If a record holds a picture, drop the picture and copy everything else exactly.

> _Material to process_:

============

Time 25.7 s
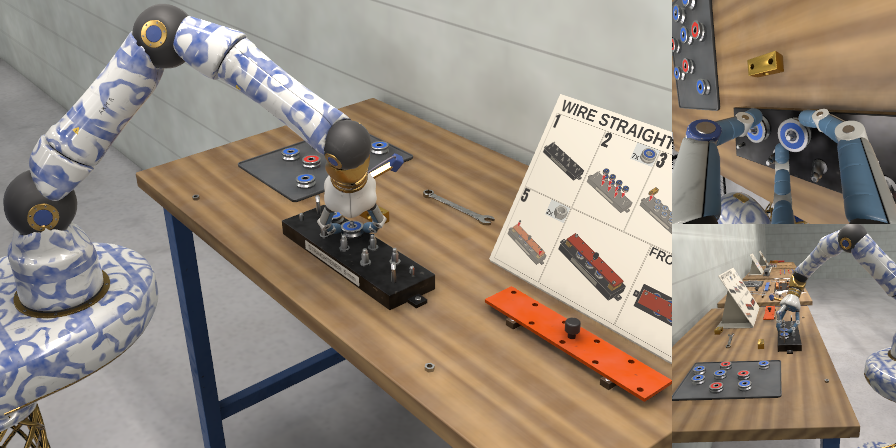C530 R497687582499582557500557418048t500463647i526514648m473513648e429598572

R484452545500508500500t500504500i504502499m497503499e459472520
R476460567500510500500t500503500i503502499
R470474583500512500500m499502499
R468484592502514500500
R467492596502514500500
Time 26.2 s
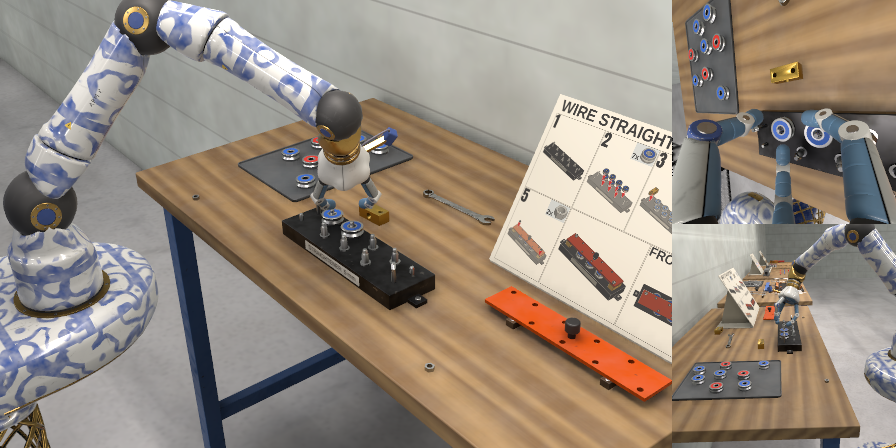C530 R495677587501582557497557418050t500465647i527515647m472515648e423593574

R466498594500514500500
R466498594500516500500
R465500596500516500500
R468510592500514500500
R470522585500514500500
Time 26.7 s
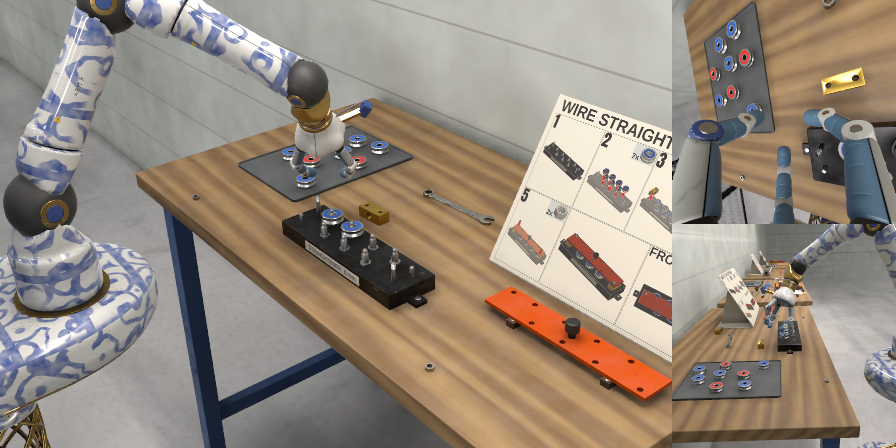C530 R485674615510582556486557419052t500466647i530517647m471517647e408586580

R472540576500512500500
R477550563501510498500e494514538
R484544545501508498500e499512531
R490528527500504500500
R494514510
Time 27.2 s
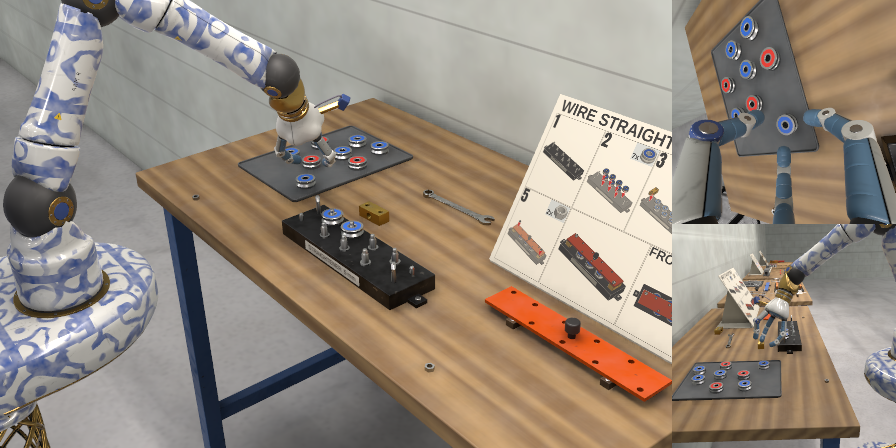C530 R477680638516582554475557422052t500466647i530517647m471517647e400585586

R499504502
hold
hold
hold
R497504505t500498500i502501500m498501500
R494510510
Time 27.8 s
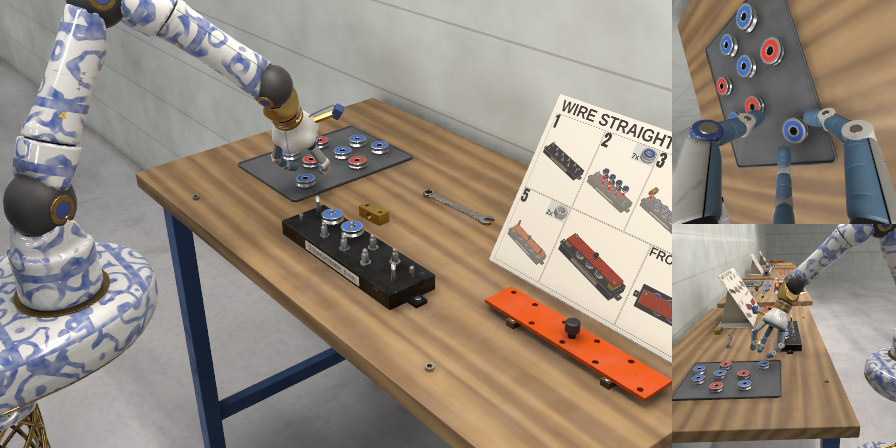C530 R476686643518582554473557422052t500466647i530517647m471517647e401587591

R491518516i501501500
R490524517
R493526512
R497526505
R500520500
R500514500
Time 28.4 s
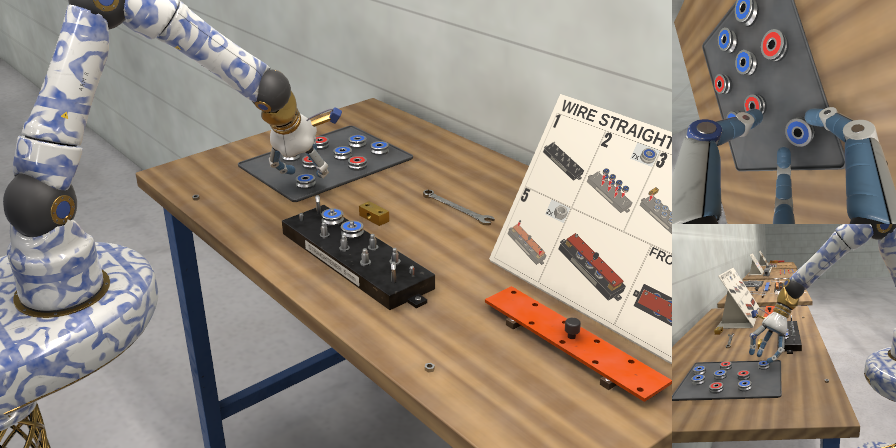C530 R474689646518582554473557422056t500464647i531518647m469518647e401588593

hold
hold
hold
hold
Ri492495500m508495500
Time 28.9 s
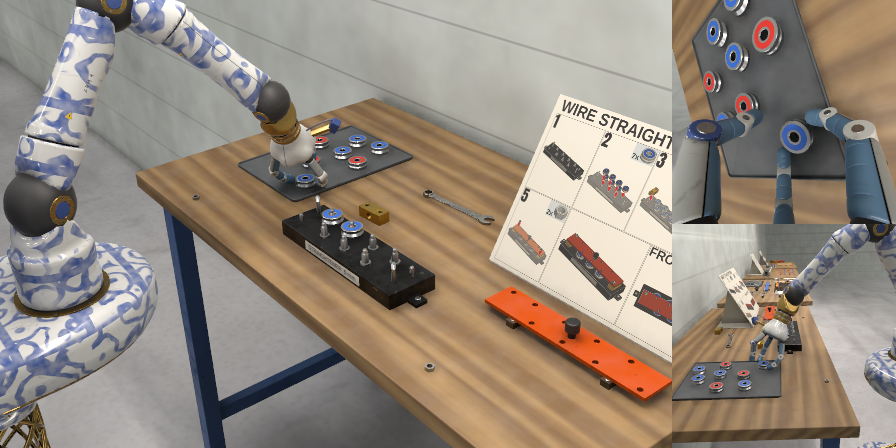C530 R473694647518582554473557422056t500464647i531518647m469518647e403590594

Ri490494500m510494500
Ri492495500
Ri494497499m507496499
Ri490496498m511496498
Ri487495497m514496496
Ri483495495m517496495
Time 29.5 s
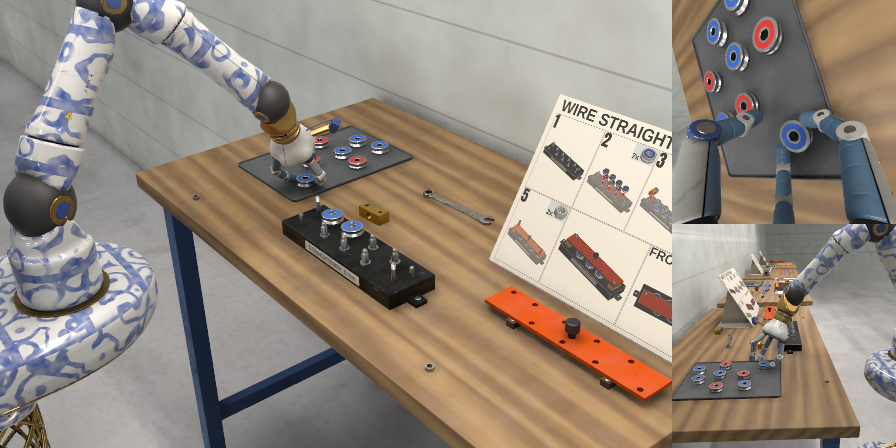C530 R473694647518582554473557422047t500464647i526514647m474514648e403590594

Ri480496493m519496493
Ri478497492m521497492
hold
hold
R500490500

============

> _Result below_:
Time 25.7 s
C530 R497687582499582557500557418048t500463647i526514648m473513648e429598572

R484452545500508500500t500504500i504502499m497503499e459472520
R476460567500510500500t500503500i503502499
R470474583500512500500m499502499
R468484592502514500500
R467492596502514500500
Time 26.2 s
C530 R495677587501582557497557418050t500465647i527515647m472515648e423593574

R466498594500514500500
R466498594500516500500
R465500596500516500500
R468510592500514500500
R470522585500514500500
Time 26.7 s
C530 R485674615510582556486557419052t500466647i530517647m471517647e408586580

R472540576500512500500
R477550563501510498500e494514538
R484544545501508498500e499512531
R490528527500504500500
R494514510
Time 27.2 s
C530 R477680638516582554475557422052t500466647i530517647m471517647e400585586

R499504502
hold
hold
hold
R497504505t500498500i502501500m498501500
R494510510
Time 27.8 s
C530 R476686643518582554473557422052t500466647i530517647m471517647e401587591

R491518516i501501500
R490524517
R493526512
R497526505
R500520500
R500514500
Time 28.4 s
C530 R474689646518582554473557422056t500464647i531518647m469518647e401588593

hold
hold
hold
hold
Ri492495500m508495500
Time 28.9 s
C530 R473694647518582554473557422056t500464647i531518647m469518647e403590594

Ri490494500m510494500
Ri492495500
Ri494497499m507496499
Ri490496498m511496498
Ri487495497m514496496
Ri483495495m517496495
Time 29.5 s
C530 R473694647518582554473557422047t500464647i526514647m474514648e403590594

Ri480496493m519496493
Ri478497492m521497492
hold
hold
R500490500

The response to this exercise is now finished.